La rectificación cercana a media noche impuesta por la vicepresidenta económica del acuerdo con Bildu firmado por el vicepresidente Iglesias con el placet de Moncloa es una prueba incontestable de esa diferencia de posiciones en el PSOE, El silencio de la ministra de Trabajo y el de Consumo ante esa desautorización que tanto disgusto a Iglesias por la situación desairada en la que quedaba es, a su vez, otra prueba incontestada de que las aguas en el grupo de Podemos en el consejo de Ministros no bajan por el mismo cauce. Todos quieren llegar al mismo mar, pero no todos al mismo ritmo ni a la misma playa.
He recuperado el acuerdo con Bildu y la derogación de la Reforma Laboral porque demuestra la desorientación y las contradicciones por las que transcurre permanentemente la travesía del gobierno, Y la perdida de la brújula en medio de la peor tormenta imaginable es el mejor aliado para naufragar.
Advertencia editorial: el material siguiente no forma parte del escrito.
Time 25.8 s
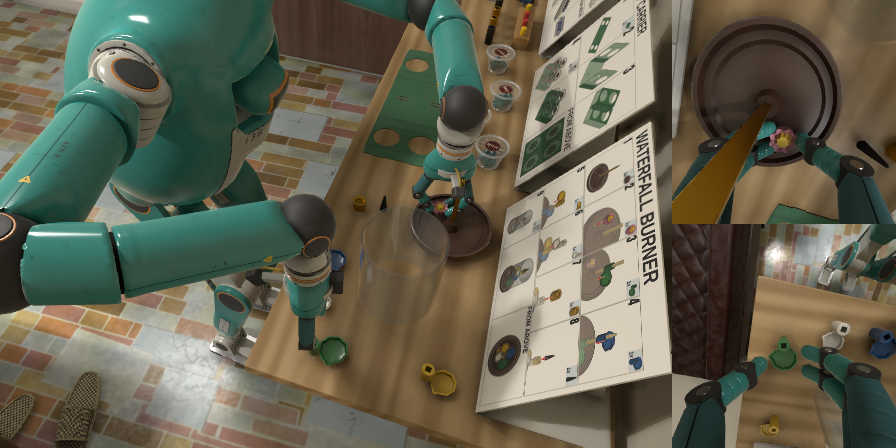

Un naufragio que no sería del gobierno, que también, sino colectivo, que eso es lo que más debe preocupar, y que, visto lo visto estas semanas, es lo que menos preocupa a la oposición, a toda la oposición, ensimismada en hacer caer al gobierno antes que en contribuir a poner los pilares para la reconstrucción del país.
Criticar los errores cometidos por la gestión del gobierno es una exigencia democrática ineludible para la oposición. Pero la crítica debe ser un ejercicio razonante acompañado de argumentos y alternativas, construido sobre verbos y no sobre calificativos, asentado en razones y no en insultos. Y, nunca, convocando concentraciones que solo sirven como exhibición cínica. Ver a Abascal y su banda saludar eufóricos desde un autobús descapotado y escuchar a Espinosa de los Monteros comparando la marcha del pasado domingo con la consecución de un Mundial de fútbol, mientras la suma de muertos y contagiados sigue subiendo, es, sencillamente, obsceno. Tiempo habrá para tomar las calles y protestar contra este o cualquier gobierno. Pero mientras se alcanza ese tiempo, que ya llegará, si de verdad se quiere honrar a los muertos, lo que no hay que hacer es convertir las calles en un recital de consignas, en un concierto de claxon y en una pasarela de banderas.
A las víctimas de una tragedia se les honra desde el silencio, nunca desde el grito. Vox, tan cercanos al militarismo de cornetín y quincalla antigua debería saberlo mejor que nadie: el toque de silencio siempre precede al homenaje a los caídos, en el campo de batalla o en la inmensa desolación tristísima de una UCI hospitalaria saturada de heridos por una pandemia.
Los dirigentes nacionales del PP deberían aprenderlo y huir del ruido (nunca de la crítica) si aspiran a ser más temprano que tarde una alternativa creíble.
No es ni el rigor, ni la seriedad, ni el sentido de Estado lo que lleva transmitiendo en los últimos años la clase política española; unas carencias que la pandemia y sus consecuencias presentes y futuras, han hecho ahora más insoportables que nunca.
Y es que no hay nada más insoportable que asistir al espectáculo de un gobierno obsesionado por permanecer en el Poder cueste lo que cueste y de una oposición obsesionada por llegar a alcanzarlo a cualquier precio. Es la conjura de los mediocres.